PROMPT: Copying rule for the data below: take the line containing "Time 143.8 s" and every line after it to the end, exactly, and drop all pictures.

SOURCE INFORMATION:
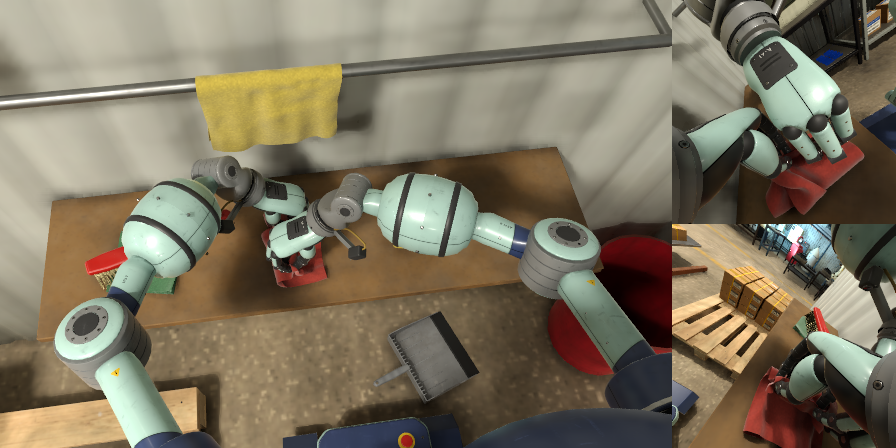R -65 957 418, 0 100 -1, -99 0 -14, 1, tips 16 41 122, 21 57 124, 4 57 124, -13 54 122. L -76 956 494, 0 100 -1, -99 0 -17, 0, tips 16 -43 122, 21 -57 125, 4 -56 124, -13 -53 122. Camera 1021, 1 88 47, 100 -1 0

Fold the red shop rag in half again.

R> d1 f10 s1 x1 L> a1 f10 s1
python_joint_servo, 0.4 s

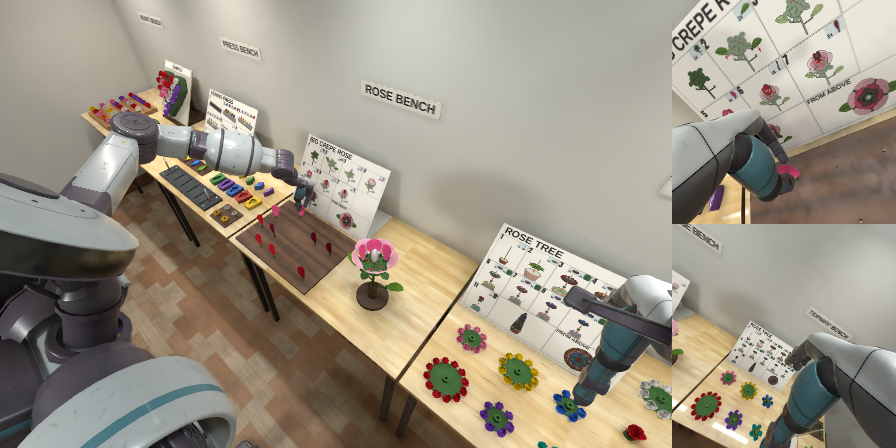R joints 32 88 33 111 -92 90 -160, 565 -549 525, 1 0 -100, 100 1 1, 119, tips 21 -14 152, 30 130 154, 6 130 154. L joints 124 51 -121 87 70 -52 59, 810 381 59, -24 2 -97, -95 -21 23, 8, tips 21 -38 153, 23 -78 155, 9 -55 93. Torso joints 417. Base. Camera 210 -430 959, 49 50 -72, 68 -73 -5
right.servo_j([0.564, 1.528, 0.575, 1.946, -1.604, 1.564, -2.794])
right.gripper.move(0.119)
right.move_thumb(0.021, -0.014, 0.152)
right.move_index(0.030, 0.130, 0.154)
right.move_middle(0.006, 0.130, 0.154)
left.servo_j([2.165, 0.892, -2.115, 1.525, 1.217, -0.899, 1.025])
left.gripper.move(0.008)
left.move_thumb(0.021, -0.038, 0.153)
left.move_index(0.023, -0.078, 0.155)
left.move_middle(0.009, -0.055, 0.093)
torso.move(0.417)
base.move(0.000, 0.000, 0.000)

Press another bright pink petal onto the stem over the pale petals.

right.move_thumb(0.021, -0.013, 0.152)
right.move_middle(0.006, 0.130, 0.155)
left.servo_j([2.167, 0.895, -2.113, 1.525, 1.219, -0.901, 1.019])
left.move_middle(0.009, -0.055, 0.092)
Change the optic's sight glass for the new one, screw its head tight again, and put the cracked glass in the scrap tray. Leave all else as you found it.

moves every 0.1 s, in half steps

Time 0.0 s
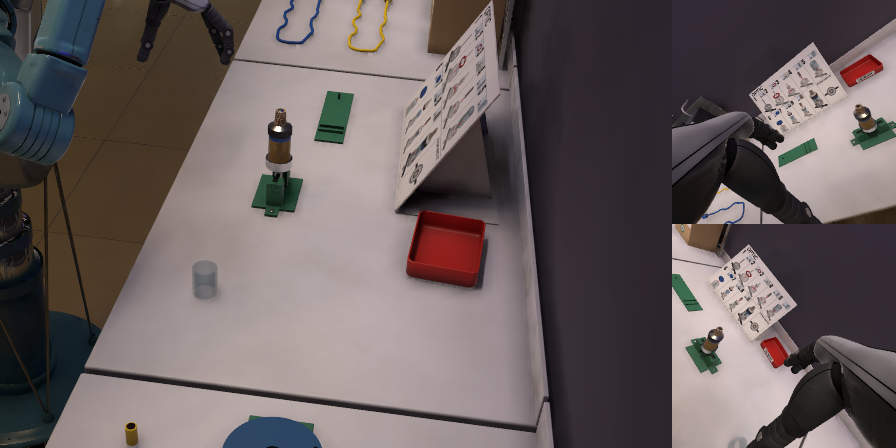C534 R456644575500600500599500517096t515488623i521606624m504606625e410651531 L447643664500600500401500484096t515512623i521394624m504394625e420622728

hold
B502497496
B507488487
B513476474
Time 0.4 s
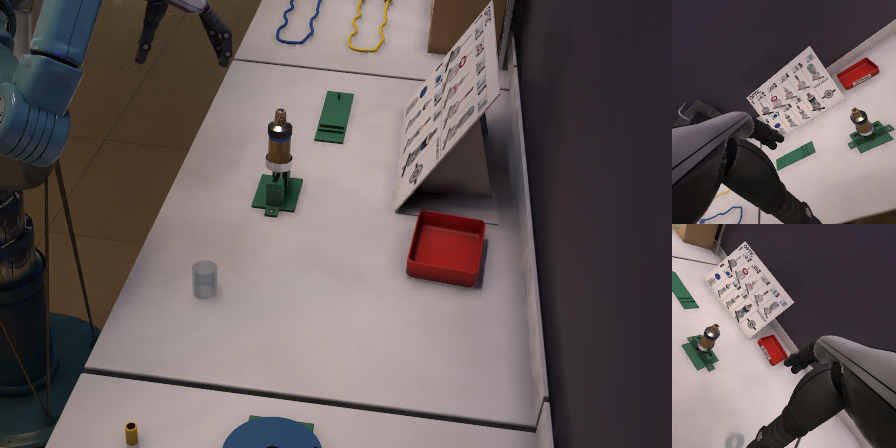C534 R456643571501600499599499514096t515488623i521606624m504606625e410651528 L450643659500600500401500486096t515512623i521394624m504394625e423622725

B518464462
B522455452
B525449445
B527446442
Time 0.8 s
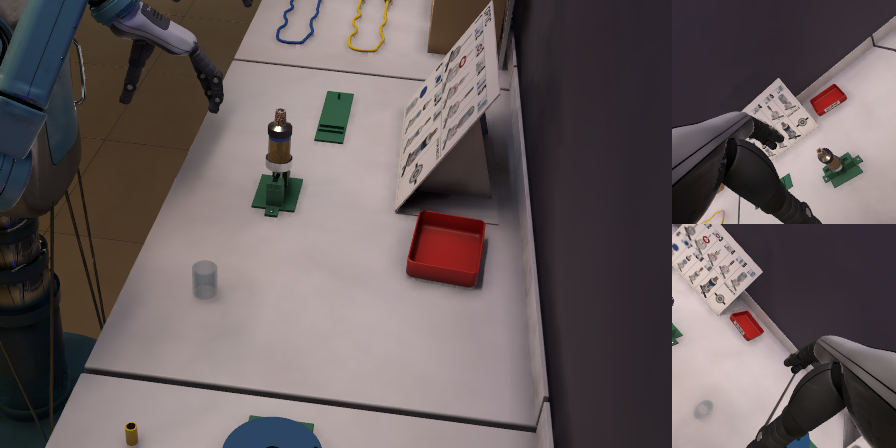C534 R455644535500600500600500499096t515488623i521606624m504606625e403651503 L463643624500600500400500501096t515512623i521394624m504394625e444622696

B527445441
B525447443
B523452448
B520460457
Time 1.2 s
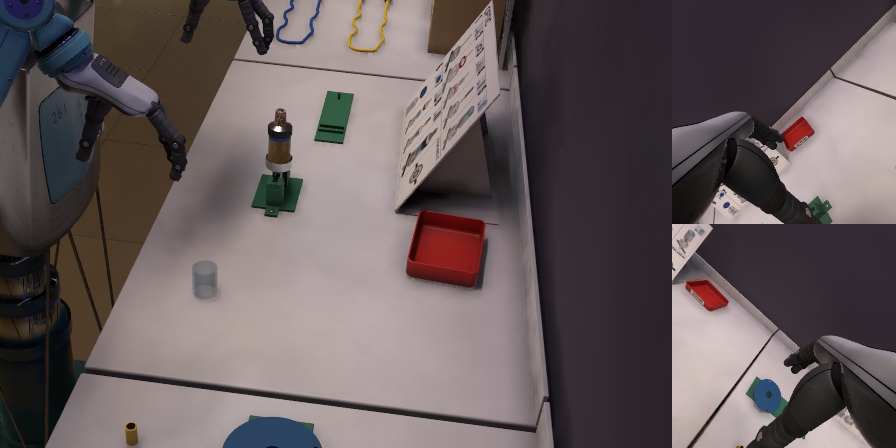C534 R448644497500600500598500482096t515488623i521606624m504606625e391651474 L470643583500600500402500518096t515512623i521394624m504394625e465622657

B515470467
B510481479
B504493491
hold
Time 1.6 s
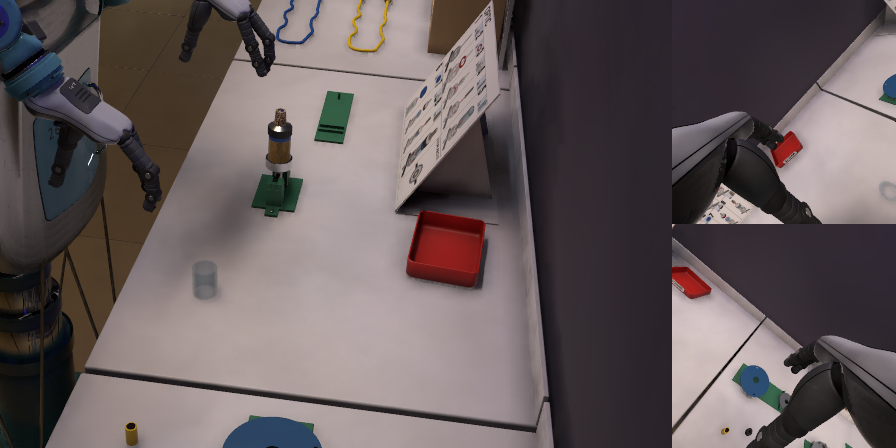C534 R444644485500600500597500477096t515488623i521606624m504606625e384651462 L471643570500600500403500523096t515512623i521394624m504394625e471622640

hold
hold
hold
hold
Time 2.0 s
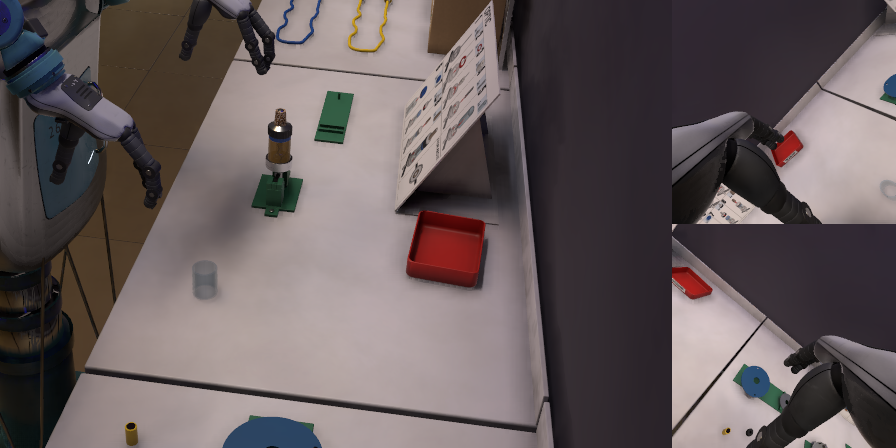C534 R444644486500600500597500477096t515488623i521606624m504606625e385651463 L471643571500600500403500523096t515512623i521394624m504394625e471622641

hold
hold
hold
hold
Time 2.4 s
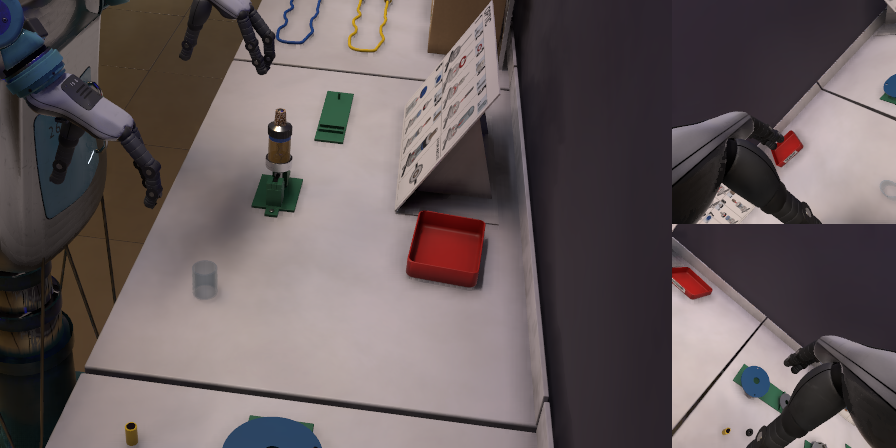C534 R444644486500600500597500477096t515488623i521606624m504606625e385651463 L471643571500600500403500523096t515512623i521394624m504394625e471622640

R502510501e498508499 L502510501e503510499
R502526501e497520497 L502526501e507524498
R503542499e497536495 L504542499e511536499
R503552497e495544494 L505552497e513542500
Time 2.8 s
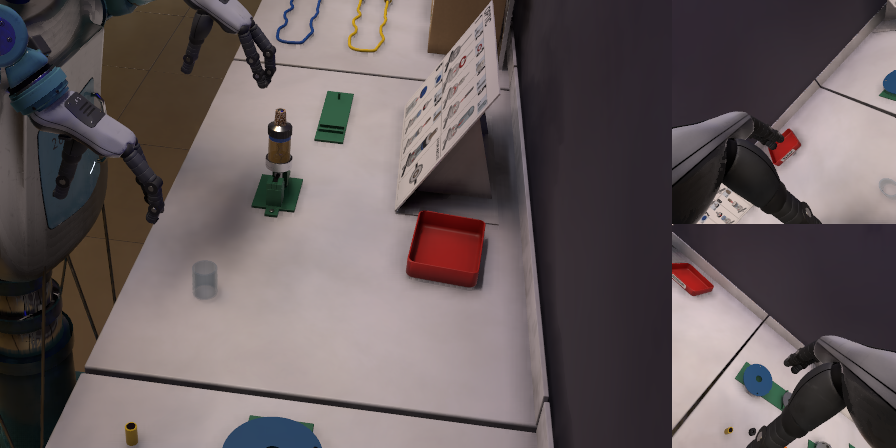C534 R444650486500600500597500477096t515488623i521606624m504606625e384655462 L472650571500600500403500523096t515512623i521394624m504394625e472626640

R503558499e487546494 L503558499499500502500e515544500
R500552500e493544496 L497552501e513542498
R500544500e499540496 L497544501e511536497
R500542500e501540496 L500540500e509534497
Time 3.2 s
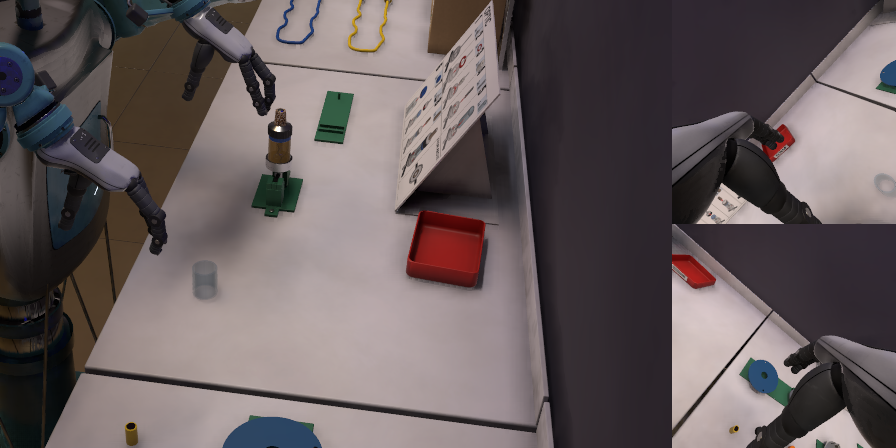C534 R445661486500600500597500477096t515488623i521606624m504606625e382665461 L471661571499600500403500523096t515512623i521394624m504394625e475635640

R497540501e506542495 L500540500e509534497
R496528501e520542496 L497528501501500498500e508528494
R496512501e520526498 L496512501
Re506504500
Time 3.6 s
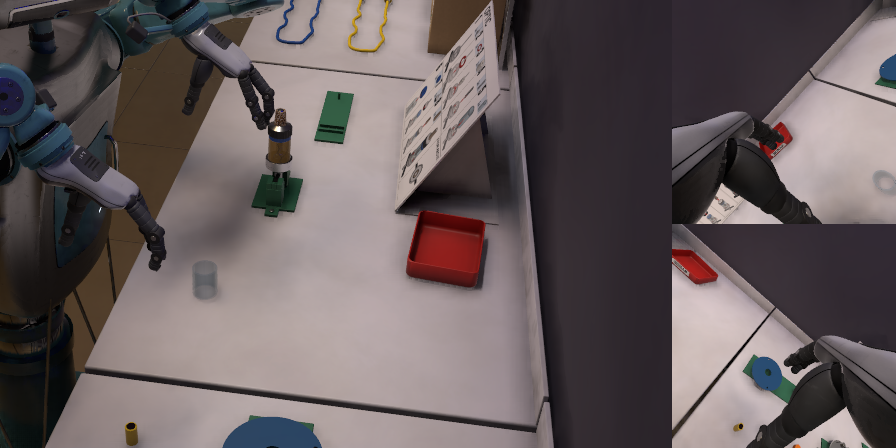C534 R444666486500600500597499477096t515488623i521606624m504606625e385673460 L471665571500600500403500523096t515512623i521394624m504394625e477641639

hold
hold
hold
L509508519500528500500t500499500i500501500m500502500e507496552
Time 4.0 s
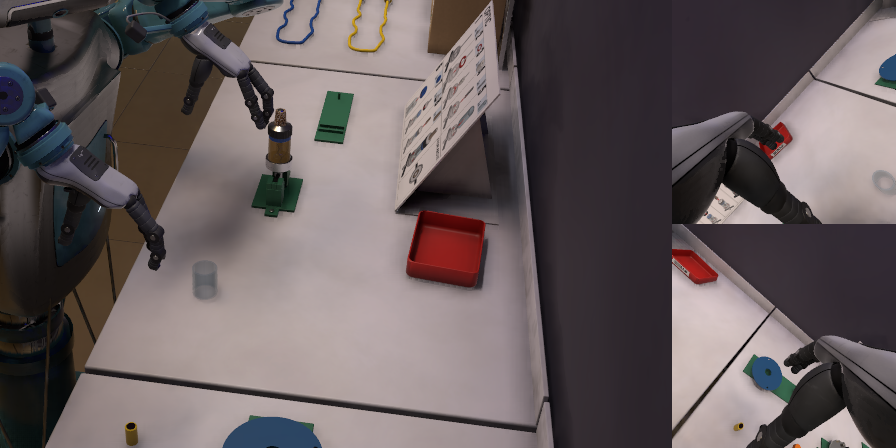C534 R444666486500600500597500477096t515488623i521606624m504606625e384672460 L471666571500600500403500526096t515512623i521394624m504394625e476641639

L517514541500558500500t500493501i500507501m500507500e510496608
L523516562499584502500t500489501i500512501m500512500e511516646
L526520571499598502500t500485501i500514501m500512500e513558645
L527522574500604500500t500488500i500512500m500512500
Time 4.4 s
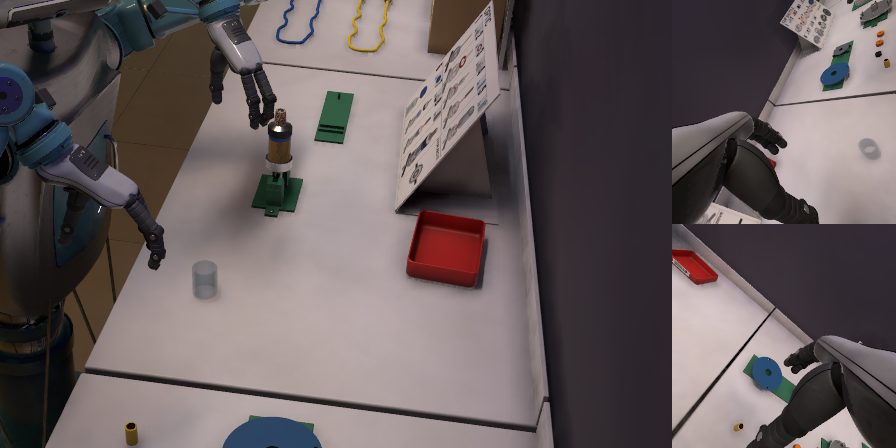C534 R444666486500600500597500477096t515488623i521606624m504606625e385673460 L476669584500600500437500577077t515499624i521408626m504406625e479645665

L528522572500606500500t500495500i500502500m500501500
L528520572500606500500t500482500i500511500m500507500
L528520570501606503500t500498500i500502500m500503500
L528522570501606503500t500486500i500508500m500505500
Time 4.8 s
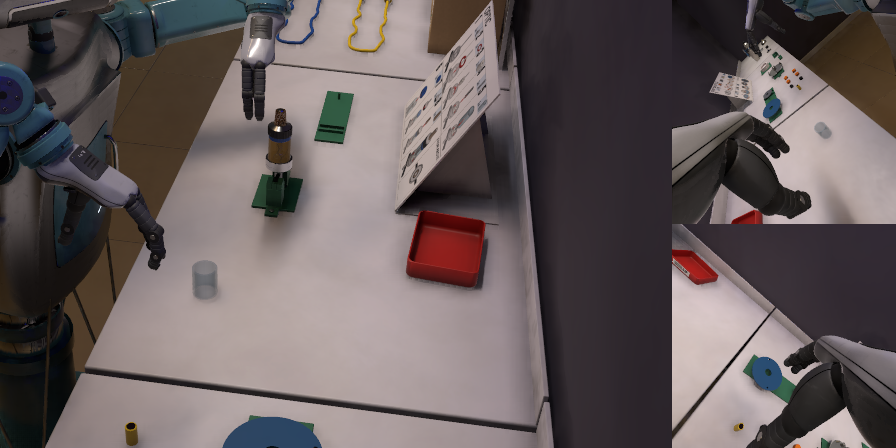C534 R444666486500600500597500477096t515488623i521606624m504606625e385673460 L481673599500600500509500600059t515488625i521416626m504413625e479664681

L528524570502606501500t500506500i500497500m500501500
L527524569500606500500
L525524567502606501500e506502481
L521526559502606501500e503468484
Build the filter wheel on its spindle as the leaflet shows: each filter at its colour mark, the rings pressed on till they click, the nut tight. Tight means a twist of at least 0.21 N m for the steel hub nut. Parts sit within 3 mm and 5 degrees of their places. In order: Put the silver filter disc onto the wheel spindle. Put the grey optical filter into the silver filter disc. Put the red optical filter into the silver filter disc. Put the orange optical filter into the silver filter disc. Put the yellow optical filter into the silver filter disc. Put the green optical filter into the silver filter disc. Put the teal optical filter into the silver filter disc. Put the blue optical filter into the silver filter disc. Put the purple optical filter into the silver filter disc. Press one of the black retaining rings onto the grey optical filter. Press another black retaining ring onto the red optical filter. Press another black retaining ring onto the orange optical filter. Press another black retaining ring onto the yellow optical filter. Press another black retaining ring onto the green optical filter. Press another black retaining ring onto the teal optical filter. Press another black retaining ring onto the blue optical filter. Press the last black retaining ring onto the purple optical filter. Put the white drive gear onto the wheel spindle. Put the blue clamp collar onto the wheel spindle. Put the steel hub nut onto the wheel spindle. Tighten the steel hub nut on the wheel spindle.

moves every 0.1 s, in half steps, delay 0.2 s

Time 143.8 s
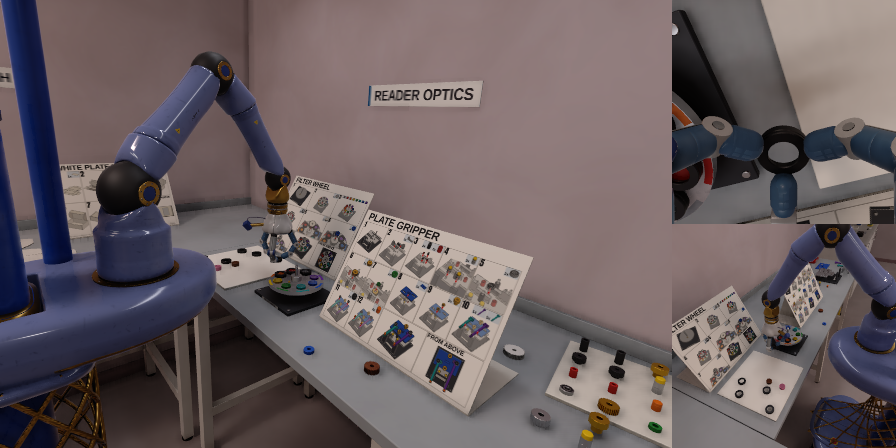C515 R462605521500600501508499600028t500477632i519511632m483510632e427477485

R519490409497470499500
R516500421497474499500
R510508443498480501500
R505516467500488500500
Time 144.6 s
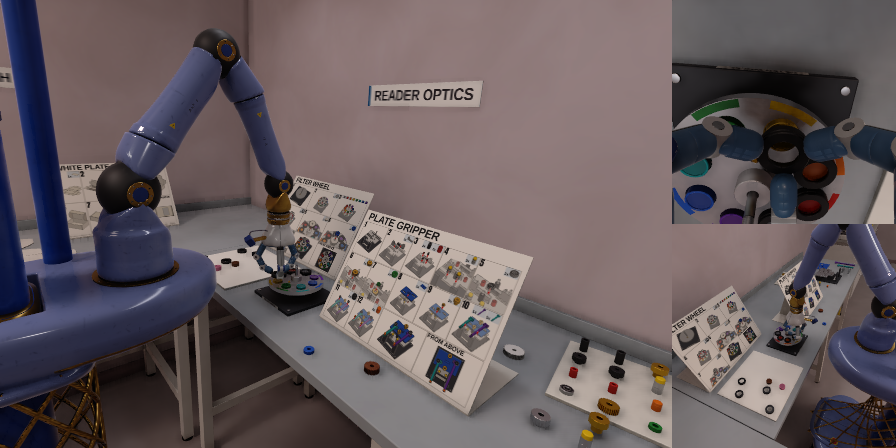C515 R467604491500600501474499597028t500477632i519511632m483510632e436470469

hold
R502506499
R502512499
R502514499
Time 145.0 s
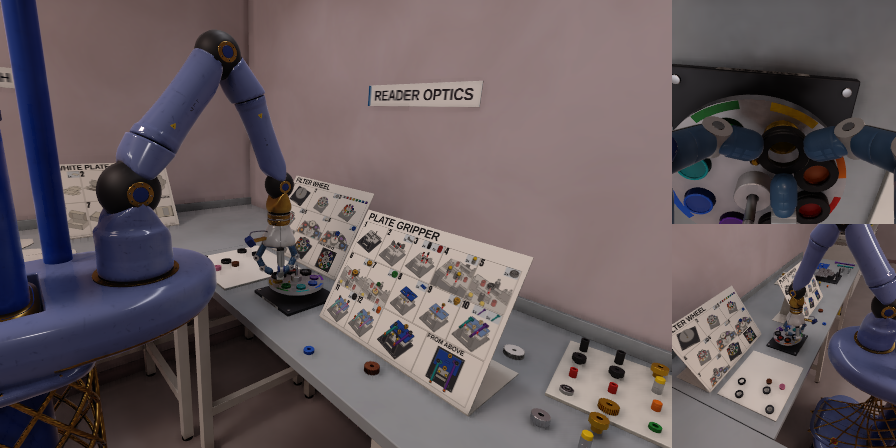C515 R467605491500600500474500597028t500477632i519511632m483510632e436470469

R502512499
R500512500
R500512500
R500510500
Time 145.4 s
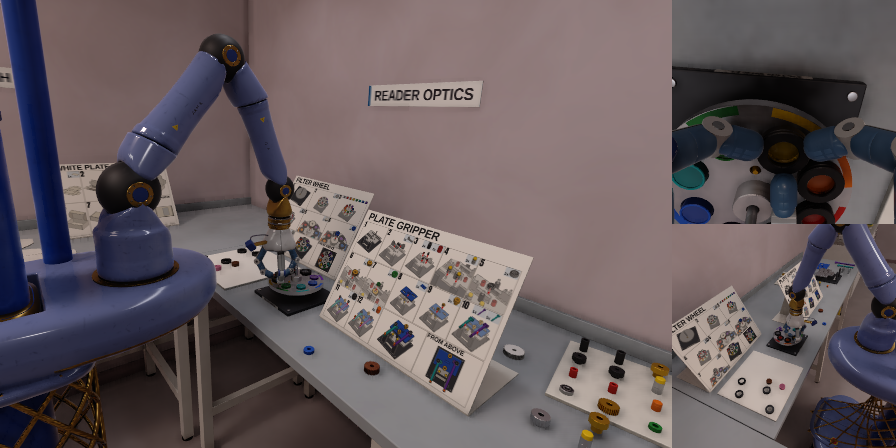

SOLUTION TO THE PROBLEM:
Time 143.8 s
C515 R462605521500600501508499600028t500477632i519511632m483510632e427477485

R519490409497470499500
R516500421497474499500
R510508443498480501500
R505516467500488500500
Time 144.6 s
C515 R467604491500600501474499597028t500477632i519511632m483510632e436470469

hold
R502506499
R502512499
R502514499
Time 145.0 s
C515 R467605491500600500474500597028t500477632i519511632m483510632e436470469

R502512499
R500512500
R500512500
R500510500
Time 145.4 s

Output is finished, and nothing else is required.